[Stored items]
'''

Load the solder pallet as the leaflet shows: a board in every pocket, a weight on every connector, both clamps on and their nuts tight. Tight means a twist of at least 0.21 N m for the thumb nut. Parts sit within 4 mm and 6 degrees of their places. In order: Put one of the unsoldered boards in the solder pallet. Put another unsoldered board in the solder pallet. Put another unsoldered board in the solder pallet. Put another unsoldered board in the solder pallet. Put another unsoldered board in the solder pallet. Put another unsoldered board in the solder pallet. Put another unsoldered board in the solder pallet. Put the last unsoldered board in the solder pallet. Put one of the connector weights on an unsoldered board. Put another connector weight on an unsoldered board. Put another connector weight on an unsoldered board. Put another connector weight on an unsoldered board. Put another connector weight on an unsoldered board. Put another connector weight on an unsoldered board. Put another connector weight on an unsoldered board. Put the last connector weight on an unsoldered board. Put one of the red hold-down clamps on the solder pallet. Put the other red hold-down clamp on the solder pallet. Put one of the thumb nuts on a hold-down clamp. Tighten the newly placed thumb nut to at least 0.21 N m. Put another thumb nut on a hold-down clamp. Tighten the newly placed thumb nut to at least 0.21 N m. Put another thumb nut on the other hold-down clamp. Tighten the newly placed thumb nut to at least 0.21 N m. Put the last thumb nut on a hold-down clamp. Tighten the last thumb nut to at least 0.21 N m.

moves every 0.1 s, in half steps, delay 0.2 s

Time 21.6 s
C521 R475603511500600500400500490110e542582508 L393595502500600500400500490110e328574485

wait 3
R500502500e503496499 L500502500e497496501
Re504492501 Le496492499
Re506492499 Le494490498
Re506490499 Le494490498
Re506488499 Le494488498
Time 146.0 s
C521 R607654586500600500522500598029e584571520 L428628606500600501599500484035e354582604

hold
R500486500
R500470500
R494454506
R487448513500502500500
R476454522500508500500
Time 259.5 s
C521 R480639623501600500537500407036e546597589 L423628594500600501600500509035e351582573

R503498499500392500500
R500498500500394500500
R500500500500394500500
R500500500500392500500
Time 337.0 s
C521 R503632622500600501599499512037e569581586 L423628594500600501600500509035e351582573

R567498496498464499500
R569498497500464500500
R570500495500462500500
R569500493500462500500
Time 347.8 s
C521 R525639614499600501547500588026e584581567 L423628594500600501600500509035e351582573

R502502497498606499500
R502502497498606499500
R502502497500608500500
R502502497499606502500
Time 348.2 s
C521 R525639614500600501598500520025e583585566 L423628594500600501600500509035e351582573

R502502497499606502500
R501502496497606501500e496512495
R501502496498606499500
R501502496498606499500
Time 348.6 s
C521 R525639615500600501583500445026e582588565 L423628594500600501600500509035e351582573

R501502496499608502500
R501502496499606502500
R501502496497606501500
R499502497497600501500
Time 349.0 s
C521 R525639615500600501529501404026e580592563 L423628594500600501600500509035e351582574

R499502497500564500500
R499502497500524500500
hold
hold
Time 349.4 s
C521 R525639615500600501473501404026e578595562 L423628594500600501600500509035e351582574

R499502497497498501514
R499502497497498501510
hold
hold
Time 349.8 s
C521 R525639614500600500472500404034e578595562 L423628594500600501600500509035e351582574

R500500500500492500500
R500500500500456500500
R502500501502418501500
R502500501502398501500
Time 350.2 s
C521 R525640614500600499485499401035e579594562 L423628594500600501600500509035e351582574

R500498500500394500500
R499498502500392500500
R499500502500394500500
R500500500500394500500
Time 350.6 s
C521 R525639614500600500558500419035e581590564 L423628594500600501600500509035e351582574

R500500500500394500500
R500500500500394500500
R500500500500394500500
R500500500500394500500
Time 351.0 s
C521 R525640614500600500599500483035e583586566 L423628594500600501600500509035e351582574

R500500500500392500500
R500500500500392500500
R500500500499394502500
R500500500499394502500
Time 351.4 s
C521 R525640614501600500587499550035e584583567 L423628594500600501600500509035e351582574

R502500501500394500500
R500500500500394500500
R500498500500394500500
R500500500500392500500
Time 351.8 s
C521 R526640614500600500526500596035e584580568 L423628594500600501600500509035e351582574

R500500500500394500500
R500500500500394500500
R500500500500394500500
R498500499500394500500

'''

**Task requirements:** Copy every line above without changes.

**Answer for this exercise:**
Load the solder pallet as the leaflet shows: a board in every pocket, a weight on every connector, both clamps on and their nuts tight. Tight means a twist of at least 0.21 N m for the thumb nut. Parts sit within 4 mm and 6 degrees of their places. In order: Put one of the unsoldered boards in the solder pallet. Put another unsoldered board in the solder pallet. Put another unsoldered board in the solder pallet. Put another unsoldered board in the solder pallet. Put another unsoldered board in the solder pallet. Put another unsoldered board in the solder pallet. Put another unsoldered board in the solder pallet. Put the last unsoldered board in the solder pallet. Put one of the connector weights on an unsoldered board. Put another connector weight on an unsoldered board. Put another connector weight on an unsoldered board. Put another connector weight on an unsoldered board. Put another connector weight on an unsoldered board. Put another connector weight on an unsoldered board. Put another connector weight on an unsoldered board. Put the last connector weight on an unsoldered board. Put one of the red hold-down clamps on the solder pallet. Put the other red hold-down clamp on the solder pallet. Put one of the thumb nuts on a hold-down clamp. Tighten the newly placed thumb nut to at least 0.21 N m. Put another thumb nut on a hold-down clamp. Tighten the newly placed thumb nut to at least 0.21 N m. Put another thumb nut on the other hold-down clamp. Tighten the newly placed thumb nut to at least 0.21 N m. Put the last thumb nut on a hold-down clamp. Tighten the last thumb nut to at least 0.21 N m.

moves every 0.1 s, in half steps, delay 0.2 s

Time 21.6 s
C521 R475603511500600500400500490110e542582508 L393595502500600500400500490110e328574485

wait 3
R500502500e503496499 L500502500e497496501
Re504492501 Le496492499
Re506492499 Le494490498
Re506490499 Le494490498
Re506488499 Le494488498
Time 146.0 s
C521 R607654586500600500522500598029e584571520 L428628606500600501599500484035e354582604

hold
R500486500
R500470500
R494454506
R487448513500502500500
R476454522500508500500
Time 259.5 s
C521 R480639623501600500537500407036e546597589 L423628594500600501600500509035e351582573

R503498499500392500500
R500498500500394500500
R500500500500394500500
R500500500500392500500
Time 337.0 s
C521 R503632622500600501599499512037e569581586 L423628594500600501600500509035e351582573

R567498496498464499500
R569498497500464500500
R570500495500462500500
R569500493500462500500
Time 347.8 s
C521 R525639614499600501547500588026e584581567 L423628594500600501600500509035e351582573

R502502497498606499500
R502502497498606499500
R502502497500608500500
R502502497499606502500
Time 348.2 s
C521 R525639614500600501598500520025e583585566 L423628594500600501600500509035e351582573

R502502497499606502500
R501502496497606501500e496512495
R501502496498606499500
R501502496498606499500
Time 348.6 s
C521 R525639615500600501583500445026e582588565 L423628594500600501600500509035e351582573

R501502496499608502500
R501502496499606502500
R501502496497606501500
R499502497497600501500
Time 349.0 s
C521 R525639615500600501529501404026e580592563 L423628594500600501600500509035e351582574

R499502497500564500500
R499502497500524500500
hold
hold
Time 349.4 s
C521 R525639615500600501473501404026e578595562 L423628594500600501600500509035e351582574

R499502497497498501514
R499502497497498501510
hold
hold
Time 349.8 s
C521 R525639614500600500472500404034e578595562 L423628594500600501600500509035e351582574

R500500500500492500500
R500500500500456500500
R502500501502418501500
R502500501502398501500
Time 350.2 s
C521 R525640614500600499485499401035e579594562 L423628594500600501600500509035e351582574

R500498500500394500500
R499498502500392500500
R499500502500394500500
R500500500500394500500
Time 350.6 s
C521 R525639614500600500558500419035e581590564 L423628594500600501600500509035e351582574

R500500500500394500500
R500500500500394500500
R500500500500394500500
R500500500500394500500
Time 351.0 s
C521 R525640614500600500599500483035e583586566 L423628594500600501600500509035e351582574

R500500500500392500500
R500500500500392500500
R500500500499394502500
R500500500499394502500
Time 351.4 s
C521 R525640614501600500587499550035e584583567 L423628594500600501600500509035e351582574

R502500501500394500500
R500500500500394500500
R500498500500394500500
R500500500500392500500
Time 351.8 s
C521 R526640614500600500526500596035e584580568 L423628594500600501600500509035e351582574

R500500500500394500500
R500500500500394500500
R500500500500394500500
R498500499500394500500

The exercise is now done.